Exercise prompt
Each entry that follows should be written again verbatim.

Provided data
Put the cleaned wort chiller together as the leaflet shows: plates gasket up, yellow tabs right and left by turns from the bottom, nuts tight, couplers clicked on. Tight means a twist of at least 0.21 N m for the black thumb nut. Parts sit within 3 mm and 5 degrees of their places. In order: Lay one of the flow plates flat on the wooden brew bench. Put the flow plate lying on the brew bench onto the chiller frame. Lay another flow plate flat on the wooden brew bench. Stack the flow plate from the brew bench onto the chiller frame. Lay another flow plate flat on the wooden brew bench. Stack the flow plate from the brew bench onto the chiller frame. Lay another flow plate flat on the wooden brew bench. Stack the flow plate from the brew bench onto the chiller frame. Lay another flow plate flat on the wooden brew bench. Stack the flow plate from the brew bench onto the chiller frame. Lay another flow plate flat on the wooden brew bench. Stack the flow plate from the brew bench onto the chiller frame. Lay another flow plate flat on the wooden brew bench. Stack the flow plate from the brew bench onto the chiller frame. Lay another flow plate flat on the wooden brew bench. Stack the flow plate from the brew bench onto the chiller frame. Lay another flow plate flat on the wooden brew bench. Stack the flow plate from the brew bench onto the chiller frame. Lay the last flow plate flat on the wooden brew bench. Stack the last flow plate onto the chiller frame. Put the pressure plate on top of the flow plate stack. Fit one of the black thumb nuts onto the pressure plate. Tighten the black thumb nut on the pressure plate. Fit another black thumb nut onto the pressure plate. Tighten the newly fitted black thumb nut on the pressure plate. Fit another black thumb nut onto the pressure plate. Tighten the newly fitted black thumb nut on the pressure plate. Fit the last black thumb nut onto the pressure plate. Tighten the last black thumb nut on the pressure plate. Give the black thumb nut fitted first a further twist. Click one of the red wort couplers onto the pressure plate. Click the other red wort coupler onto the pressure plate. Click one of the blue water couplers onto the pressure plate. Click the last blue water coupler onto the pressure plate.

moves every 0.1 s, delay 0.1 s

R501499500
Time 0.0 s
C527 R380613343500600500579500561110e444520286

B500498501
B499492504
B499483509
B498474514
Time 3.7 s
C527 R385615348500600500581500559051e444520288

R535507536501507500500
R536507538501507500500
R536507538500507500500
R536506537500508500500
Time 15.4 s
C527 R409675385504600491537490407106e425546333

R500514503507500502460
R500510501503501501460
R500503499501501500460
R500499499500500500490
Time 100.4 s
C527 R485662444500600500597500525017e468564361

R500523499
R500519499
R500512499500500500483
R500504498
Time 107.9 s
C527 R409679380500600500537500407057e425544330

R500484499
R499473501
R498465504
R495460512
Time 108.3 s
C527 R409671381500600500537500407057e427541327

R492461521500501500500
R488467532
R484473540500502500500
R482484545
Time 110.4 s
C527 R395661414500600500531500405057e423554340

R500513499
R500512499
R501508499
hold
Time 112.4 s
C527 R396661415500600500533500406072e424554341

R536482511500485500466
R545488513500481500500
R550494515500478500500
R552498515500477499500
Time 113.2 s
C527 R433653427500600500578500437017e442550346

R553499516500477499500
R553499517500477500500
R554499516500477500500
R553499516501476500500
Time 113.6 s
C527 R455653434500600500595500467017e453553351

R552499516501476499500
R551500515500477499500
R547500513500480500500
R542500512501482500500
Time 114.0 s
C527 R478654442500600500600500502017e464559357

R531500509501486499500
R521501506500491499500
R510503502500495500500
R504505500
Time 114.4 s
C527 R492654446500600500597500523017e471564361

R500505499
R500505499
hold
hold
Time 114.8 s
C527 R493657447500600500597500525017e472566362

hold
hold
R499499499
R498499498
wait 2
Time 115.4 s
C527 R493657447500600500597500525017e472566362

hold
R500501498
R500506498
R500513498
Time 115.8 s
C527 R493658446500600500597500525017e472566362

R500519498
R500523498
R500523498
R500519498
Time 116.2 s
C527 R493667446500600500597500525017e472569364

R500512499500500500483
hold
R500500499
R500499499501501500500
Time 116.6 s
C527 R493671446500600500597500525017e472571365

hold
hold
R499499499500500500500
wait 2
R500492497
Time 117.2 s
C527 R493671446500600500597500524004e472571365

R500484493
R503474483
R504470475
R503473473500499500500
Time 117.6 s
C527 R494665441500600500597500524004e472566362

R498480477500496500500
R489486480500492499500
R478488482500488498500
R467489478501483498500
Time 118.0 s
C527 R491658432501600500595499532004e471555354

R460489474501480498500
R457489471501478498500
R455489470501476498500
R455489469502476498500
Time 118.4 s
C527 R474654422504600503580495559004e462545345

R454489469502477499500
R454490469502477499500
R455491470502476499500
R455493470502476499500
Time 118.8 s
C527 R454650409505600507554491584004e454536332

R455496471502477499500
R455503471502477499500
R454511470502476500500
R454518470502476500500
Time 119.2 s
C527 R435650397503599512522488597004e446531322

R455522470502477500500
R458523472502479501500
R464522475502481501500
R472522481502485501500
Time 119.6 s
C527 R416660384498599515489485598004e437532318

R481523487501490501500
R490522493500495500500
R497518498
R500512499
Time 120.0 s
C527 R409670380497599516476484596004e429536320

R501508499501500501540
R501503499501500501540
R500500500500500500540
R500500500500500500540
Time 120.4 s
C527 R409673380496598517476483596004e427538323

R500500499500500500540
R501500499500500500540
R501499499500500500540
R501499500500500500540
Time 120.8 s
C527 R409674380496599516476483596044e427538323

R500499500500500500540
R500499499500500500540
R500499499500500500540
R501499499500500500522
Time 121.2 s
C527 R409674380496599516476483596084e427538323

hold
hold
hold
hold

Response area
Put the cleaned wort chiller together as the leaflet shows: plates gasket up, yellow tabs right and left by turns from the bottom, nuts tight, couplers clicked on. Tight means a twist of at least 0.21 N m for the black thumb nut. Parts sit within 3 mm and 5 degrees of their places. In order: Lay one of the flow plates flat on the wooden brew bench. Put the flow plate lying on the brew bench onto the chiller frame. Lay another flow plate flat on the wooden brew bench. Stack the flow plate from the brew bench onto the chiller frame. Lay another flow plate flat on the wooden brew bench. Stack the flow plate from the brew bench onto the chiller frame. Lay another flow plate flat on the wooden brew bench. Stack the flow plate from the brew bench onto the chiller frame. Lay another flow plate flat on the wooden brew bench. Stack the flow plate from the brew bench onto the chiller frame. Lay another flow plate flat on the wooden brew bench. Stack the flow plate from the brew bench onto the chiller frame. Lay another flow plate flat on the wooden brew bench. Stack the flow plate from the brew bench onto the chiller frame. Lay another flow plate flat on the wooden brew bench. Stack the flow plate from the brew bench onto the chiller frame. Lay another flow plate flat on the wooden brew bench. Stack the flow plate from the brew bench onto the chiller frame. Lay the last flow plate flat on the wooden brew bench. Stack the last flow plate onto the chiller frame. Put the pressure plate on top of the flow plate stack. Fit one of the black thumb nuts onto the pressure plate. Tighten the black thumb nut on the pressure plate. Fit another black thumb nut onto the pressure plate. Tighten the newly fitted black thumb nut on the pressure plate. Fit another black thumb nut onto the pressure plate. Tighten the newly fitted black thumb nut on the pressure plate. Fit the last black thumb nut onto the pressure plate. Tighten the last black thumb nut on the pressure plate. Give the black thumb nut fitted first a further twist. Click one of the red wort couplers onto the pressure plate. Click the other red wort coupler onto the pressure plate. Click one of the blue water couplers onto the pressure plate. Click the last blue water coupler onto the pressure plate.

moves every 0.1 s, delay 0.1 s

R501499500
Time 0.0 s
C527 R380613343500600500579500561110e444520286

B500498501
B499492504
B499483509
B498474514
Time 3.7 s
C527 R385615348500600500581500559051e444520288

R535507536501507500500
R536507538501507500500
R536507538500507500500
R536506537500508500500
Time 15.4 s
C527 R409675385504600491537490407106e425546333

R500514503507500502460
R500510501503501501460
R500503499501501500460
R500499499500500500490
Time 100.4 s
C527 R485662444500600500597500525017e468564361

R500523499
R500519499
R500512499500500500483
R500504498
Time 107.9 s
C527 R409679380500600500537500407057e425544330

R500484499
R499473501
R498465504
R495460512
Time 108.3 s
C527 R409671381500600500537500407057e427541327

R492461521500501500500
R488467532
R484473540500502500500
R482484545
Time 110.4 s
C527 R395661414500600500531500405057e423554340

R500513499
R500512499
R501508499
hold
Time 112.4 s
C527 R396661415500600500533500406072e424554341

R536482511500485500466
R545488513500481500500
R550494515500478500500
R552498515500477499500
Time 113.2 s
C527 R433653427500600500578500437017e442550346

R553499516500477499500
R553499517500477500500
R554499516500477500500
R553499516501476500500
Time 113.6 s
C527 R455653434500600500595500467017e453553351

R552499516501476499500
R551500515500477499500
R547500513500480500500
R542500512501482500500
Time 114.0 s
C527 R478654442500600500600500502017e464559357

R531500509501486499500
R521501506500491499500
R510503502500495500500
R504505500
Time 114.4 s
C527 R492654446500600500597500523017e471564361

R500505499
R500505499
hold
hold
Time 114.8 s
C527 R493657447500600500597500525017e472566362

hold
hold
R499499499
R498499498
wait 2
Time 115.4 s
C527 R493657447500600500597500525017e472566362

hold
R500501498
R500506498
R500513498
Time 115.8 s
C527 R493658446500600500597500525017e472566362

R500519498
R500523498
R500523498
R500519498
Time 116.2 s
C527 R493667446500600500597500525017e472569364

R500512499500500500483
hold
R500500499
R500499499501501500500
Time 116.6 s
C527 R493671446500600500597500525017e472571365

hold
hold
R499499499500500500500
wait 2
R500492497
Time 117.2 s
C527 R493671446500600500597500524004e472571365

R500484493
R503474483
R504470475
R503473473500499500500
Time 117.6 s
C527 R494665441500600500597500524004e472566362

R498480477500496500500
R489486480500492499500
R478488482500488498500
R467489478501483498500
Time 118.0 s
C527 R491658432501600500595499532004e471555354

R460489474501480498500
R457489471501478498500
R455489470501476498500
R455489469502476498500
Time 118.4 s
C527 R474654422504600503580495559004e462545345

R454489469502477499500
R454490469502477499500
R455491470502476499500
R455493470502476499500
Time 118.8 s
C527 R454650409505600507554491584004e454536332

R455496471502477499500
R455503471502477499500
R454511470502476500500
R454518470502476500500
Time 119.2 s
C527 R435650397503599512522488597004e446531322

R455522470502477500500
R458523472502479501500
R464522475502481501500
R472522481502485501500
Time 119.6 s
C527 R416660384498599515489485598004e437532318

R481523487501490501500
R490522493500495500500
R497518498
R500512499
Time 120.0 s
C527 R409670380497599516476484596004e429536320

R501508499501500501540
R501503499501500501540
R500500500500500500540
R500500500500500500540
Time 120.4 s
C527 R409673380496598517476483596004e427538323

R500500499500500500540
R501500499500500500540
R501499499500500500540
R501499500500500500540
Time 120.8 s
C527 R409674380496599516476483596044e427538323

R500499500500500500540
R500499499500500500540
R500499499500500500540
R501499499500500500522
Time 121.2 s
C527 R409674380496599516476483596084e427538323

hold
hold
hold
hold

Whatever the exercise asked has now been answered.